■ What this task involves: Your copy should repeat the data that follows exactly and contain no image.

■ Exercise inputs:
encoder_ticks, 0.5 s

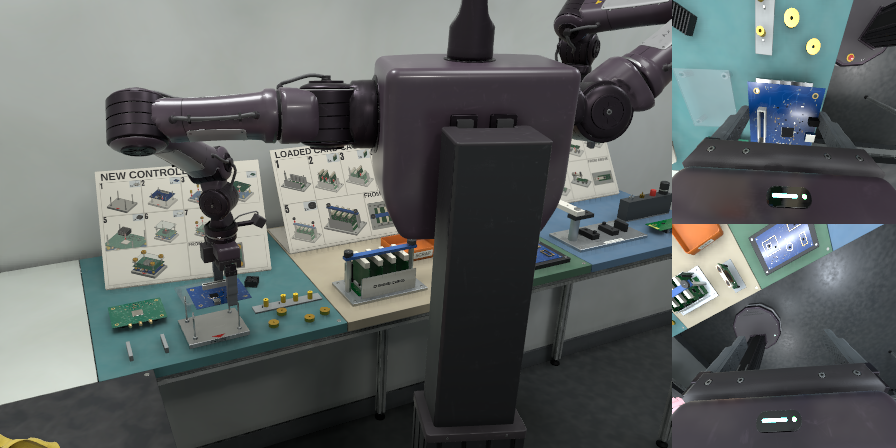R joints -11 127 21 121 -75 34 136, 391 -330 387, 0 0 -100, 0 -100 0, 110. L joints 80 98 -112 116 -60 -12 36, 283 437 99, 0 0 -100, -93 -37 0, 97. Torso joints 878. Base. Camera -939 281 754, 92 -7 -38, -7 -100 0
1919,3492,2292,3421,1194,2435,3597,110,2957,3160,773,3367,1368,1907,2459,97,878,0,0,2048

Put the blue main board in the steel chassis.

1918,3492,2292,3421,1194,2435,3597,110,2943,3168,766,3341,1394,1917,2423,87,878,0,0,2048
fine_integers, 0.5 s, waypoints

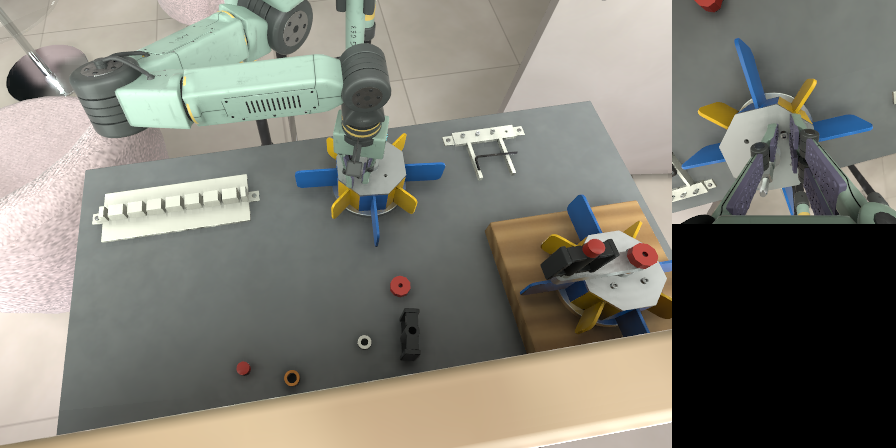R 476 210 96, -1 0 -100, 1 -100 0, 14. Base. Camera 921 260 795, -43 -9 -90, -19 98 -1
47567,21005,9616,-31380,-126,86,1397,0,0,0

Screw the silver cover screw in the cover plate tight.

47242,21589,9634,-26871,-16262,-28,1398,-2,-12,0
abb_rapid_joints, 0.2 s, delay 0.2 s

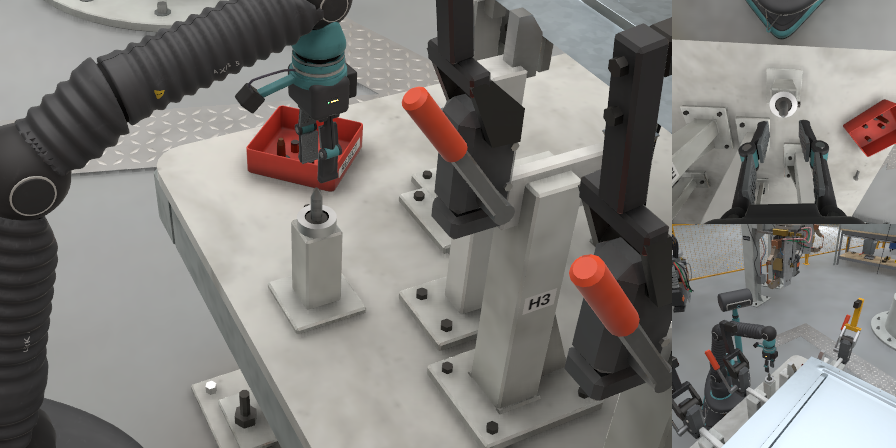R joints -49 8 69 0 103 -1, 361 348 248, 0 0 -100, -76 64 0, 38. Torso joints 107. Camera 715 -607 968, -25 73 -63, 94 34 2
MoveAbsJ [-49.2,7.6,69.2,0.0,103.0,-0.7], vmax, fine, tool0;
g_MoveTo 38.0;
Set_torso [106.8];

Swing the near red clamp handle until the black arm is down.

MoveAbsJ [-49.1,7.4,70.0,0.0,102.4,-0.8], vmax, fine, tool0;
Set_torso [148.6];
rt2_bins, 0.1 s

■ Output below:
encoder_ticks, 0.5 s

R joints -11 127 21 121 -75 34 136, 391 -330 387, 0 0 -100, 0 -100 0, 110. L joints 80 98 -112 116 -60 -12 36, 283 437 99, 0 0 -100, -93 -37 0, 97. Torso joints 878. Base. Camera -939 281 754, 92 -7 -38, -7 -100 0
1919,3492,2292,3421,1194,2435,3597,110,2957,3160,773,3367,1368,1907,2459,97,878,0,0,2048

Put the blue main board in the steel chassis.

1918,3492,2292,3421,1194,2435,3597,110,2943,3168,766,3341,1394,1917,2423,87,878,0,0,2048
fine_integers, 0.5 s, waypoints

R 476 210 96, -1 0 -100, 1 -100 0, 14. Base. Camera 921 260 795, -43 -9 -90, -19 98 -1
47567,21005,9616,-31380,-126,86,1397,0,0,0

Screw the silver cover screw in the cover plate tight.

47242,21589,9634,-26871,-16262,-28,1398,-2,-12,0
abb_rapid_joints, 0.2 s, delay 0.2 s

R joints -49 8 69 0 103 -1, 361 348 248, 0 0 -100, -76 64 0, 38. Torso joints 107. Camera 715 -607 968, -25 73 -63, 94 34 2
MoveAbsJ [-49.2,7.6,69.2,0.0,103.0,-0.7], vmax, fine, tool0;
g_MoveTo 38.0;
Set_torso [106.8];

Swing the near red clamp handle until the black arm is down.

MoveAbsJ [-49.1,7.4,70.0,0.0,102.4,-0.8], vmax, fine, tool0;
Set_torso [148.6];
rt2_bins, 0.1 s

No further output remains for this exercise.